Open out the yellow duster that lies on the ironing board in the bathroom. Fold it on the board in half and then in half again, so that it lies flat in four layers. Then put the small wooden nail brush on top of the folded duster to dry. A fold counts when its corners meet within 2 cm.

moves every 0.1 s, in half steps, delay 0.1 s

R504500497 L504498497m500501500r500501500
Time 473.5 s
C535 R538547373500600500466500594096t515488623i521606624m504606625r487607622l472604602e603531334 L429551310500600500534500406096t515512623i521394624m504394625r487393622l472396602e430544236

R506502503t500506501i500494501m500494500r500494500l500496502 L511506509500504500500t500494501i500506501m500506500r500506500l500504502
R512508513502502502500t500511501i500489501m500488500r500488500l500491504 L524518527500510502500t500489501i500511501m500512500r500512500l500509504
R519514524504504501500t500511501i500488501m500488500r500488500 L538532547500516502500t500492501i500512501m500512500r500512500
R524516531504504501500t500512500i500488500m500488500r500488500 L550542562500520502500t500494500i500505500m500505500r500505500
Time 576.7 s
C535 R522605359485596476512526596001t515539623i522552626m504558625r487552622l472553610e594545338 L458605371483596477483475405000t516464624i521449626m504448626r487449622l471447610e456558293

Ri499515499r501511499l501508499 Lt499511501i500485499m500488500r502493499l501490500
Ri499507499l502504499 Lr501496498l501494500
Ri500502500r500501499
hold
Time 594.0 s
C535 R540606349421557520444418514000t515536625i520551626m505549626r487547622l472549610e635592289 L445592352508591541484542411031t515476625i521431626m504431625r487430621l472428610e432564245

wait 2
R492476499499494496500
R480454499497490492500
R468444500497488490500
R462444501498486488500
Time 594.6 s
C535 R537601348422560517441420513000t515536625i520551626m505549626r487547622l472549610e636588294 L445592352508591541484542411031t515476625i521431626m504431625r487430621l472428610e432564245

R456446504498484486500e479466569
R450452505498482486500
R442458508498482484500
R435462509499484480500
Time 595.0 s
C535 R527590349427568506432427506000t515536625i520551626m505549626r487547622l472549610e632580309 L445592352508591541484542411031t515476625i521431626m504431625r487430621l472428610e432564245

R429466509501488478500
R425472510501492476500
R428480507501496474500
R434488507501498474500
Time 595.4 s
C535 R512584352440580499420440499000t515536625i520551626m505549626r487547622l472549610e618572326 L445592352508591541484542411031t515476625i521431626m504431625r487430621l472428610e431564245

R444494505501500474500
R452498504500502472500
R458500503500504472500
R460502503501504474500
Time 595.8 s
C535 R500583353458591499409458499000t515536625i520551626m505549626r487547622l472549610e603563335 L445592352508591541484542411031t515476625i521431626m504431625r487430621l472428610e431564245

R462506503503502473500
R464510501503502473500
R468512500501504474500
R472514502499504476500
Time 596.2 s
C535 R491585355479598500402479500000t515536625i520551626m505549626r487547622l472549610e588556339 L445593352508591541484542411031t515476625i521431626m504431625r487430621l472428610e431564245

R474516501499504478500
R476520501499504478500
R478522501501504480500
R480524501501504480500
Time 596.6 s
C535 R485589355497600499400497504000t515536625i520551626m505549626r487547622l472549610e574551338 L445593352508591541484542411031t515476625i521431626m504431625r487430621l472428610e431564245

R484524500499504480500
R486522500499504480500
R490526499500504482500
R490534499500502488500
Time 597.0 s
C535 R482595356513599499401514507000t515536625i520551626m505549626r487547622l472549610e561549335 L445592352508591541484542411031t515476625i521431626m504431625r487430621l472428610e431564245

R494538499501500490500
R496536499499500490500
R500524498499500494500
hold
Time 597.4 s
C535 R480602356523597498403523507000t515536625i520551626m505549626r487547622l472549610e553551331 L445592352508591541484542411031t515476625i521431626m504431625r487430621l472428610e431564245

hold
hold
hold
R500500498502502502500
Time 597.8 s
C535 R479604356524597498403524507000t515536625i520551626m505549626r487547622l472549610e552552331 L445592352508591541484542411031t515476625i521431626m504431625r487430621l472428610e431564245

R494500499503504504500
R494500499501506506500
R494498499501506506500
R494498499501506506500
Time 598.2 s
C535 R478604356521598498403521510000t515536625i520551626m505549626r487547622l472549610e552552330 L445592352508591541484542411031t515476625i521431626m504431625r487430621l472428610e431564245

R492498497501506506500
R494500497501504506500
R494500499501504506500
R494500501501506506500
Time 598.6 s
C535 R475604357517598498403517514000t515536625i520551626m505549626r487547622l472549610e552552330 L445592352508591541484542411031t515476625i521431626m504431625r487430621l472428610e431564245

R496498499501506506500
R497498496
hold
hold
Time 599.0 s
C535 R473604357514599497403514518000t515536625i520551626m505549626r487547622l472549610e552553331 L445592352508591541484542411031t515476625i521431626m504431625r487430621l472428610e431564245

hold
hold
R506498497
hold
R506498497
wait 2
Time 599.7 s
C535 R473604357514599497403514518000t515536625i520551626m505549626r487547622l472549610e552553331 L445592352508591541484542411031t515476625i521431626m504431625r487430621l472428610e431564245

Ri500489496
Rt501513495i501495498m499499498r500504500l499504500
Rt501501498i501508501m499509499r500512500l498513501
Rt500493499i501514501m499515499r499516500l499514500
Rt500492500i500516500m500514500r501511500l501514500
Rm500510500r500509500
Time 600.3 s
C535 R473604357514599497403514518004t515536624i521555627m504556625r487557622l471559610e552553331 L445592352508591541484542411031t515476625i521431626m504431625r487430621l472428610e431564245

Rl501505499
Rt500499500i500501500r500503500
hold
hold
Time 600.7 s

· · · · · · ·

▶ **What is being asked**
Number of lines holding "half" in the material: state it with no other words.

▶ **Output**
2